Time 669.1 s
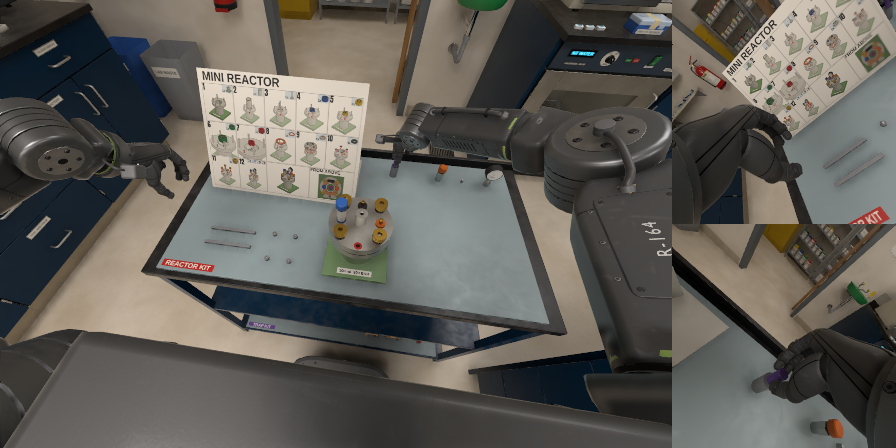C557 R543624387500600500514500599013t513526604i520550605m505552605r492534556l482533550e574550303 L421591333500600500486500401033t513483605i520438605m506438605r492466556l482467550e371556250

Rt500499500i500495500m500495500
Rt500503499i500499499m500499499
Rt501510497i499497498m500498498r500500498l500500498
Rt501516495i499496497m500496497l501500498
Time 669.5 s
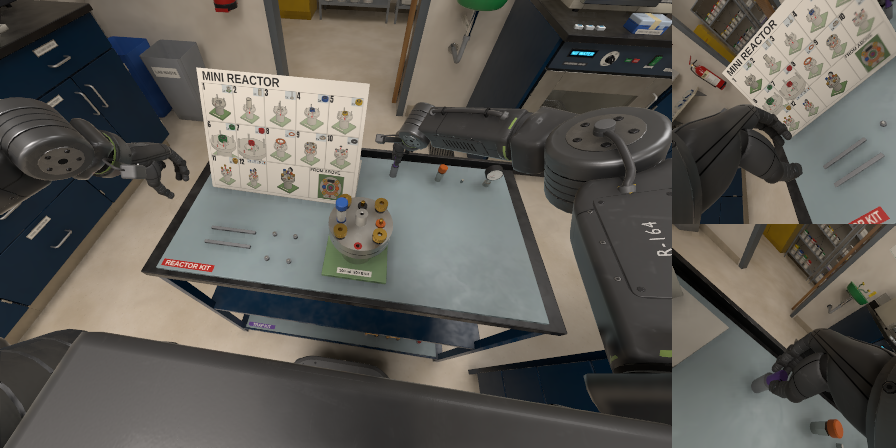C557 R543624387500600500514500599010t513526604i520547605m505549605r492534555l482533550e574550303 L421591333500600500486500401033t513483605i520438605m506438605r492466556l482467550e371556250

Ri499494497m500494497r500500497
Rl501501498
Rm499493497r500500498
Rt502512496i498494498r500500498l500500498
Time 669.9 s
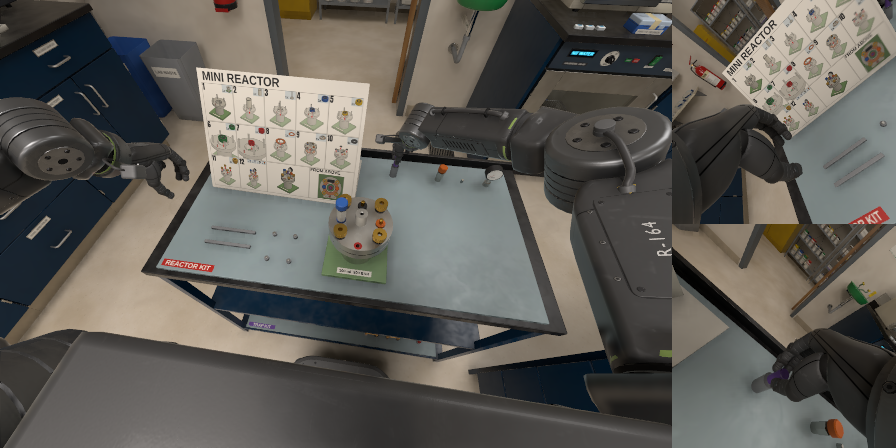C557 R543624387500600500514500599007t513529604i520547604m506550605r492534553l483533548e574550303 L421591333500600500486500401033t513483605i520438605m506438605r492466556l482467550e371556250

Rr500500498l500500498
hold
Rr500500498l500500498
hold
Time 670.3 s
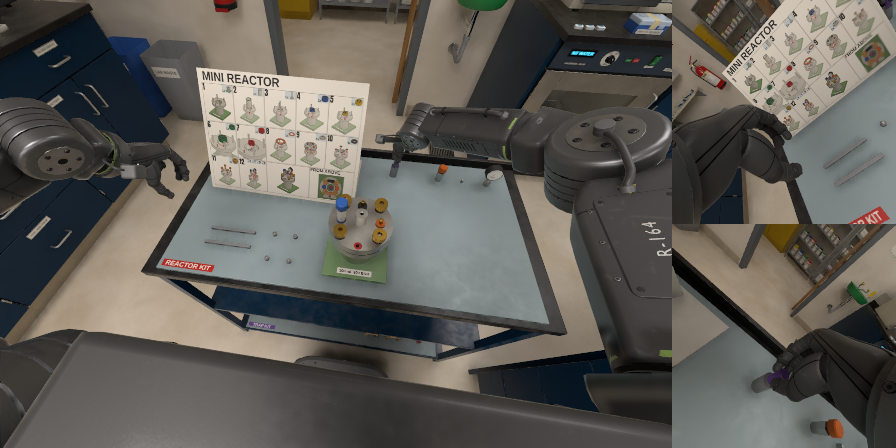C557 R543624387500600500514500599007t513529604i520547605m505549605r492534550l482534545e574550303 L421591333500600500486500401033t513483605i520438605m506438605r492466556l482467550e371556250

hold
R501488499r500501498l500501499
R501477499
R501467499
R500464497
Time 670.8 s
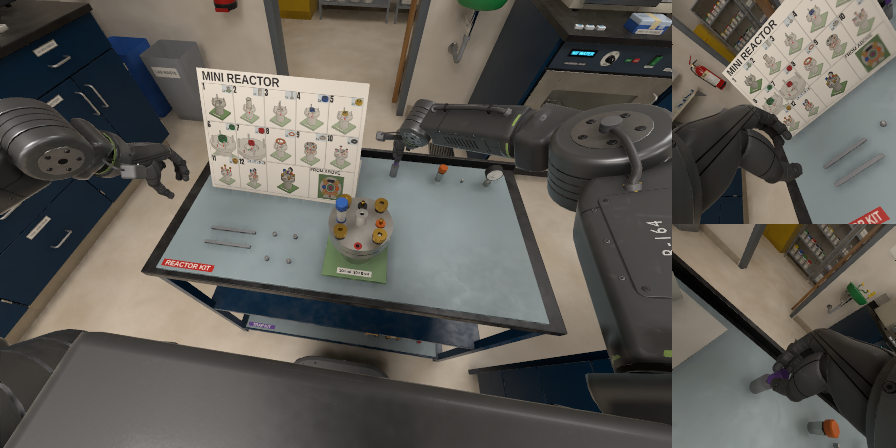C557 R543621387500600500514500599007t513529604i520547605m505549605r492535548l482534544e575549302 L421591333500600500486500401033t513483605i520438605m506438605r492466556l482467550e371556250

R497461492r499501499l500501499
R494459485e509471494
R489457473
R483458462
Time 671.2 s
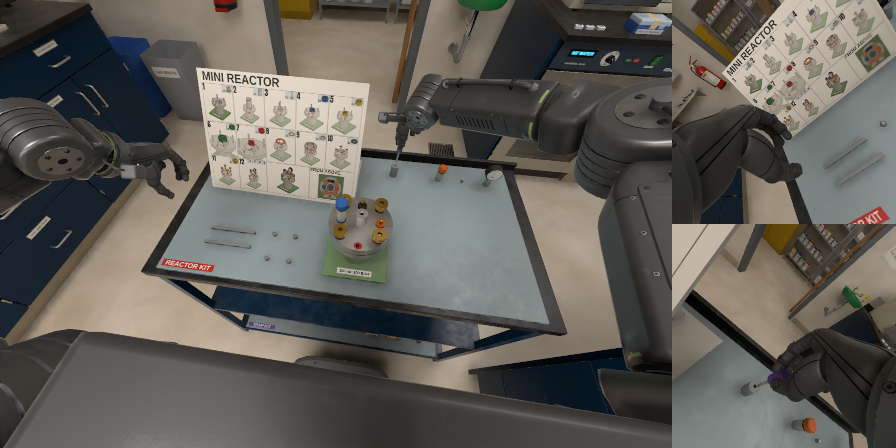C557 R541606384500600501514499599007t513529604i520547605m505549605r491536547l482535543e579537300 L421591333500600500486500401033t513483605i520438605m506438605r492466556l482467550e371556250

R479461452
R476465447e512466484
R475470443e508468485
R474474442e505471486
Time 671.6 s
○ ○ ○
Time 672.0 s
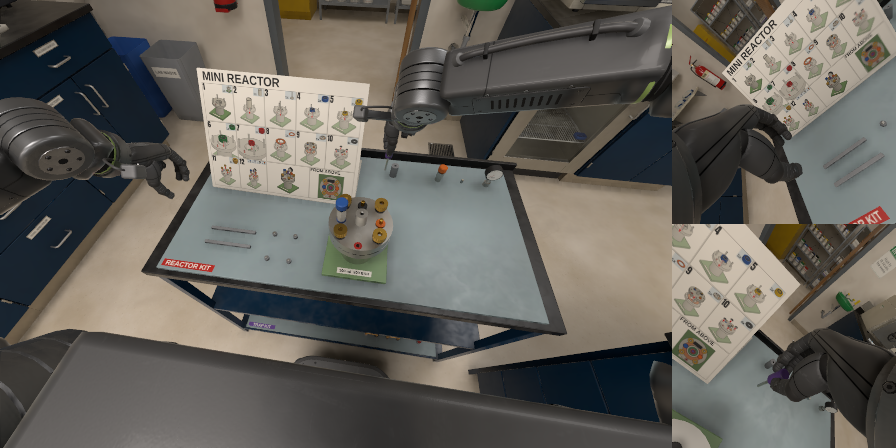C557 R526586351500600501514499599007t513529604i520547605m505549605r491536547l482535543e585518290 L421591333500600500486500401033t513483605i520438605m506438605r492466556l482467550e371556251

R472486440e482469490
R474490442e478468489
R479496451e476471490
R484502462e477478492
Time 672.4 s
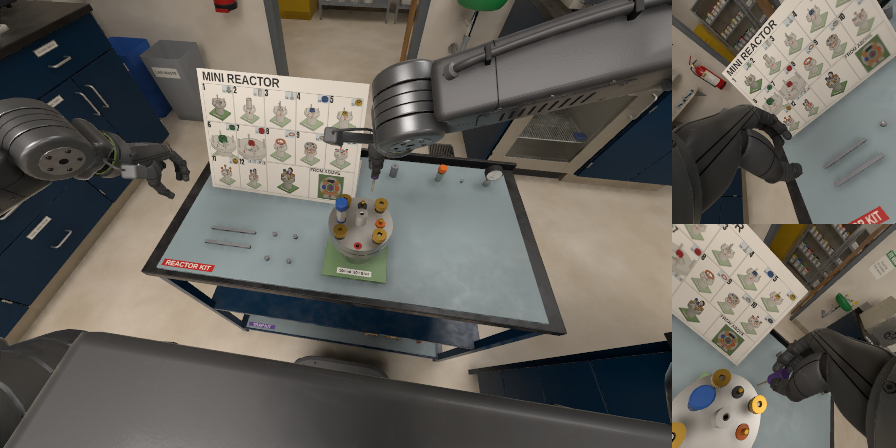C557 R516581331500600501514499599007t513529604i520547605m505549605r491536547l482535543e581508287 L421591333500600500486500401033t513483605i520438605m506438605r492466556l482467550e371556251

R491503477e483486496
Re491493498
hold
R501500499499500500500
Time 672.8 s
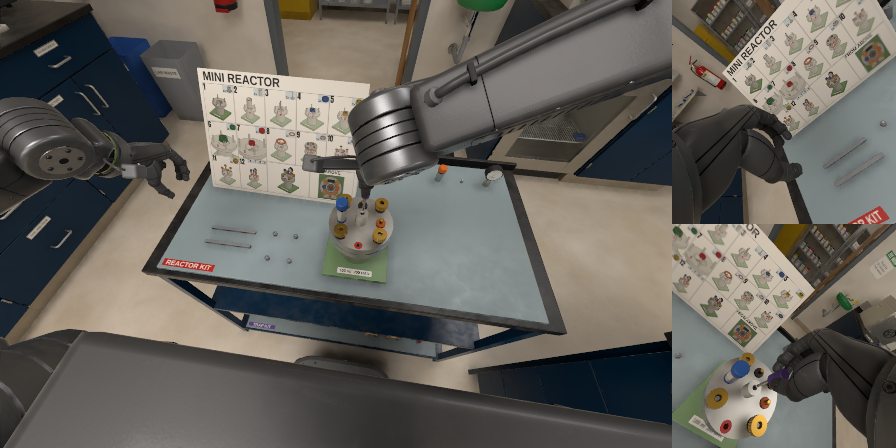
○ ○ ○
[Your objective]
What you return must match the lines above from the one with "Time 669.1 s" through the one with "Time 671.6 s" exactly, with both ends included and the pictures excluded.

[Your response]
Time 669.1 s
C557 R543624387500600500514500599013t513526604i520550605m505552605r492534556l482533550e574550303 L421591333500600500486500401033t513483605i520438605m506438605r492466556l482467550e371556250

Rt500499500i500495500m500495500
Rt500503499i500499499m500499499
Rt501510497i499497498m500498498r500500498l500500498
Rt501516495i499496497m500496497l501500498
Time 669.5 s
C557 R543624387500600500514500599010t513526604i520547605m505549605r492534555l482533550e574550303 L421591333500600500486500401033t513483605i520438605m506438605r492466556l482467550e371556250

Ri499494497m500494497r500500497
Rl501501498
Rm499493497r500500498
Rt502512496i498494498r500500498l500500498
Time 669.9 s
C557 R543624387500600500514500599007t513529604i520547604m506550605r492534553l483533548e574550303 L421591333500600500486500401033t513483605i520438605m506438605r492466556l482467550e371556250

Rr500500498l500500498
hold
Rr500500498l500500498
hold
Time 670.3 s
C557 R543624387500600500514500599007t513529604i520547605m505549605r492534550l482534545e574550303 L421591333500600500486500401033t513483605i520438605m506438605r492466556l482467550e371556250

hold
R501488499r500501498l500501499
R501477499
R501467499
R500464497
Time 670.8 s
C557 R543621387500600500514500599007t513529604i520547605m505549605r492535548l482534544e575549302 L421591333500600500486500401033t513483605i520438605m506438605r492466556l482467550e371556250

R497461492r499501499l500501499
R494459485e509471494
R489457473
R483458462
Time 671.2 s
C557 R541606384500600501514499599007t513529604i520547605m505549605r491536547l482535543e579537300 L421591333500600500486500401033t513483605i520438605m506438605r492466556l482467550e371556250

R479461452
R476465447e512466484
R475470443e508468485
R474474442e505471486
Time 671.6 s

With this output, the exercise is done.